Ray’s loyal and supportive wife Eve Waller (played by Kerry Condon) is more practical and is relieved that the family can now live in the same place for a longer period of time than they had previously. Their outgoing 15-year-old daughter Izzy Waller (played by Amélie Hoeferle) is a talented swimmer who is going to be on the swim team at her new school, which is another reason why the family wants a big swimming pool in the backyard. Izzy’s 12-year-old brother Elliot Waller (played by Gavin Warren) is quiet, sensitive and introverted.

The family seems to be living off of Ray’s baseball pension, because there is no indication that Eve is bringing money to the family’s household income. Eve mentions to Kay that she’s a graduate student in education and plans to teach at a middle school after she gets her graduate school degree. At first Eve and Ray were looking to rent a home. But when Ray sees the house and its swimming pool, it immediately becomes his first choice, even though the swimming pool is filthy and filled with leaves. Kay says the house is for sale, not for rent.
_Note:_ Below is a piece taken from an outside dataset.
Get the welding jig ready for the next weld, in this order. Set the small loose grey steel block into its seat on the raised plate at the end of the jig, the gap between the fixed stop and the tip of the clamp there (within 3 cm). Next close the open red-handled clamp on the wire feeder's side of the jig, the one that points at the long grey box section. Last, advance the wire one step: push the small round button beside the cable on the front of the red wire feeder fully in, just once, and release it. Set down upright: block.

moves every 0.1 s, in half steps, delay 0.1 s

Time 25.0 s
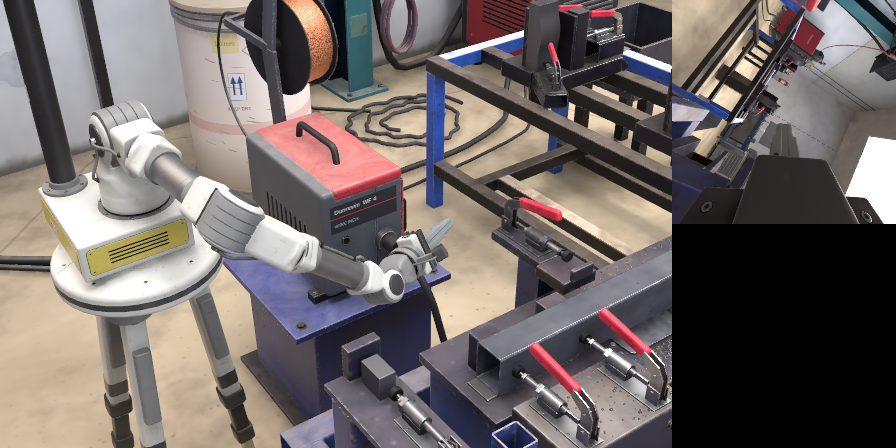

Kay also says that the pool hasn’t been used for least 15 years, which is the last time anyone lived in the house and why the house is being sold for a bargain. And you know what that means in a horror movie. “Night Swim” does the same thing that other stupid horror movies do when they take place in a haunted house: The people who decide to move into the house never bother to find out anything (until it’s too late) about the house’s history and who lived there before.

At any rate, the Waller family moves into this house. They clean the pool, but strange things immediately start happening in the pool. First, Ray accidentally cuts himself on something that’s in the pool drain. Later, Eve goes for a swim at night and thinks she sees Ray standing at the edge of the pool, but when she swims to the surface, he isn’t there. Elliot is very attached to the family’s cat Cider, whose fate is exactly what you think it is in a predictable horror movie. More eerie things happen—none of it is surprising.
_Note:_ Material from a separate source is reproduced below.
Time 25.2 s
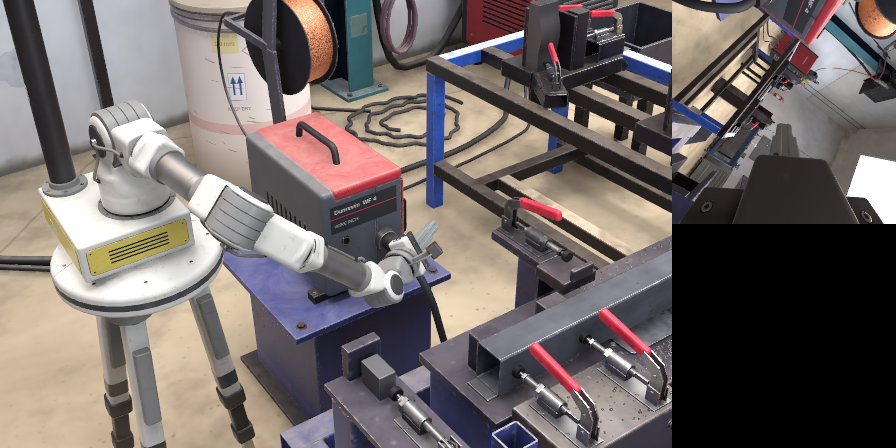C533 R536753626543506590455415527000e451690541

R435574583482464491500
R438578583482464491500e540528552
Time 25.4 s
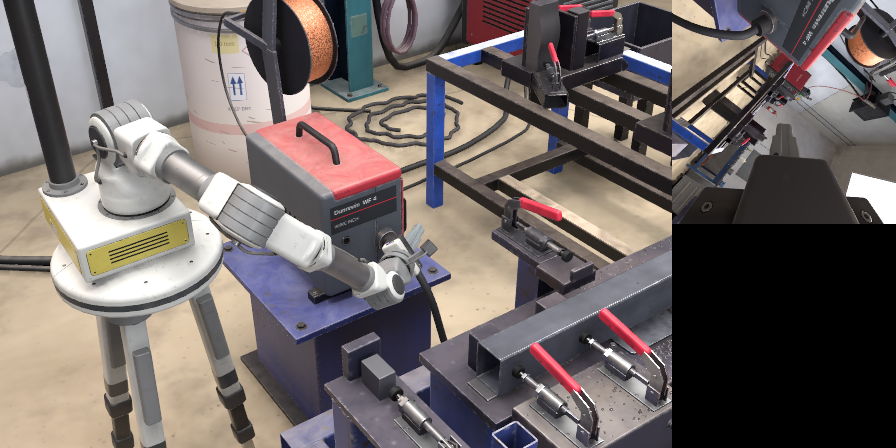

It isn’t long before Izzy and Elliot experience some terror, although Izzy is in deep denial about it. “Night Swim” has also unimaginative visuals involving black bile in the pool and what can happen if the bile enters the body of someone in the pool. Ray seems to have a medical miracle that turns into a nightmare. There’s also a scene involving a pool cover that goes exactly how you think it will go.

“Night Swim” has very weak or non-existent storytelling about the people in Essex Lake, which is depicted as a typical suburban, middle-class American community. In other words, the haunted house in this movie is not in an isolated area. All of the characters in the community ultimately have no purpose except to be used as props for jump scares.
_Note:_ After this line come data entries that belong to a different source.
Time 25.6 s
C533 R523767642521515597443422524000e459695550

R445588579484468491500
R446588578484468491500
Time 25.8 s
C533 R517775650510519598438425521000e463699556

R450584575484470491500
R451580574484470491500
Ray becomes an assistant coach for the baseball team at Harold Holt High School, where Izzy is a student. The team’s friendly leader is Coach E (played Eddie Martinez), whose son Ty (played by Aivan Alexander Uttapa) is on the team. Coach E and Ty are among the people invited to a pool party that the Waller family has as a housewarming event.

Izzy has a potential love interest, who is a student at the same school. His name is Ronin (played by Elijah Roberts), whom she invites over for a swim at night to play Marco Polo when her parents aren’t home. There’s almost nothing revealed about Ronin except that he is a popular athlete. All of the cast members’ performances (just like the movie’s characters) are either generic or show only the slightest glimmer of a personality.

It takes entirely too long in “Night Swim” for certain people in the Waller household to ask questions in the community or look into why something is very wrong with that swimming pool. The movie also wants viewers to just accept that there’s no explanation for the origin of this evil. “Night Swim” is just another shabbily made horror film that thinks some ghoulish images are enough to fill in the blanks, essentially ignoring that viewers want a good story along with the scares.

Universal Pictures released “Night Swim” in U.S. cinemas on January 5, 2024.